Clearly a collaborative, interactive, visual system for developing and managing ML models in a data science platform is necessary, but it’s not sufficient for an ML platform. As hinted above, one of the more challenging parts of making ML systems work is the setting and tuning of hyperparameters. The whole concept of a machine learning model is that it requires various parameters to be learned from the data. Basically, what machine learning is actually learning are the parameters of the data, and fitting new data to that learned model. Hyperparameters are configurable data values that are set prior to training an ML model that can’t be learned from data. These hyperparameters indicate various factors such as complexity, speed of learning, and more. Different ML algorithms require different hyperparameters, and some don’t need any at all. ML platforms help with the discovery, setting, and management of hyperparameters, among other things including algorithm selection and comparison that non-ML specific data science platforms don’t provide.
The different needs of big data, ML engineering, model management, operationalization
At the end of the day, ML project managers simply want tools to make their jobs more efficient and effective. But not all ML projects are the same. Some are focused on conversational systems, while others are focused on recognition or predictive analytics. Yet others are focused on reinforcement learning or autonomous systems. Furthermore, these models can be deployed (or operationalized) in various different ways. Some models might reside in the cloud or on-premise servers while others are deployed to edge devices or offline batch modes. These differences in ML application, deployment, and needs between data scientists, engineers, and ML developers makes the concept of a single ML platform not particularly feasible. It would be a “jack of all trades and master of none.”

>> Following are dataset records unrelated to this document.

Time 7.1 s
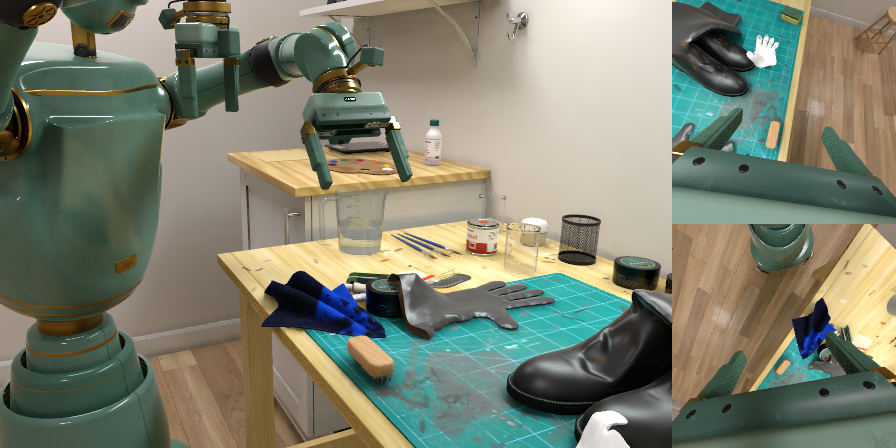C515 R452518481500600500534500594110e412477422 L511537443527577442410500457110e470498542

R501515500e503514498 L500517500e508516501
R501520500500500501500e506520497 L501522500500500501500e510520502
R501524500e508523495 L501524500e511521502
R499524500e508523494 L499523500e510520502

As such, we see four different platforms emerging. One focused on the needs of data scientists and model builders, another focused on big data management and data engineering, yet another focused on model “scaffolding” and building systems to interact with models, and a fourth focused on managing the model lifecycle – “ML Ops”. The winners will focus on building out capabilities for each of these parts.
The Four Environments of AI (Source: Cognilytica)
The winners in the data science platform race will be the ones that simplify ML model creation, training, and iteration. They will make it quick and easy for companies to move from dumb unintelligent systems to ones that leverage the power of ML to solve problems that previously could not be addressed by machines. Data science platforms that don’t enable ML capabilities will be relegated to non-ML data science tasks. Likewise, those big data platforms that inherently enable data engineering capabilities will be winners. Similarly, application development tools will need to treat machine learning models as first-class participants in their lifecycle just like any other form of technology asset. Finally, the space of ML operations (“ML Ops”) is just now emerging and will no doubt be big news in the next few years.
When a vendor tells you they have an AI or ML platform, the right response is to say “which one?”. As you can see, there isn’t just one ML platform, but rather different ones that serve very different needs. Make sure you don’t get caught up in the marketing hype of some of these vendors with what they say they have with what they actually have.